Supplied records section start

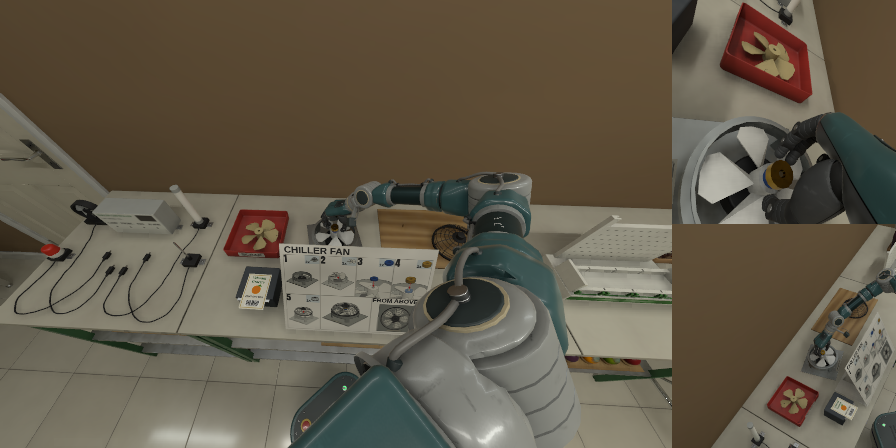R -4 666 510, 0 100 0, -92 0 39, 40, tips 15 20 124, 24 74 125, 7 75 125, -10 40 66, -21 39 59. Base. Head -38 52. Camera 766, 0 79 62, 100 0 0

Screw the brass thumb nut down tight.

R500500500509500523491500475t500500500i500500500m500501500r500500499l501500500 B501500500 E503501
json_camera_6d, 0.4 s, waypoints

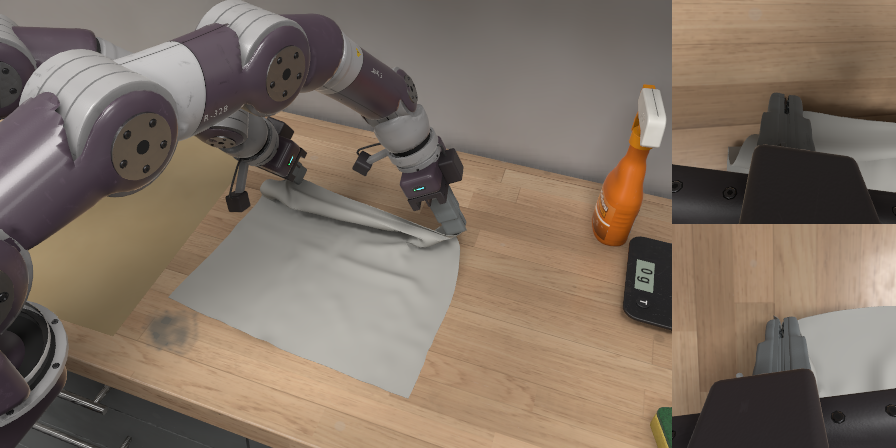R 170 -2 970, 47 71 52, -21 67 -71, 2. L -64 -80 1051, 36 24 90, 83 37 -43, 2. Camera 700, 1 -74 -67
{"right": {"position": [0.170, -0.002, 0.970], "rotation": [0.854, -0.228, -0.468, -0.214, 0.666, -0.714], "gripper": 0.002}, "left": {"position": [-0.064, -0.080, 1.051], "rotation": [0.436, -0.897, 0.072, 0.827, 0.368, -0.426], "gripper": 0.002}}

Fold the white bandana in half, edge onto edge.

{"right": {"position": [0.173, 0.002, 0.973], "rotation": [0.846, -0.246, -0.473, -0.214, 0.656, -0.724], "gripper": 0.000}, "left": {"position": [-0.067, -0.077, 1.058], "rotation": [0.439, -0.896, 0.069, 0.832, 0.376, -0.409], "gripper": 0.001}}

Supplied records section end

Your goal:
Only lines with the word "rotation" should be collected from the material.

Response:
{"right": {"position": [0.170, -0.002, 0.970], "rotation": [0.854, -0.228, -0.468, -0.214, 0.666, -0.714], "gripper": 0.002}, "left": {"position": [-0.064, -0.080, 1.051], "rotation": [0.436, -0.897, 0.072, 0.827, 0.368, -0.426], "gripper": 0.002}}
{"right": {"position": [0.173, 0.002, 0.973], "rotation": [0.846, -0.246, -0.473, -0.214, 0.656, -0.724], "gripper": 0.000}, "left": {"position": [-0.067, -0.077, 1.058], "rotation": [0.439, -0.896, 0.069, 0.832, 0.376, -0.409], "gripper": 0.001}}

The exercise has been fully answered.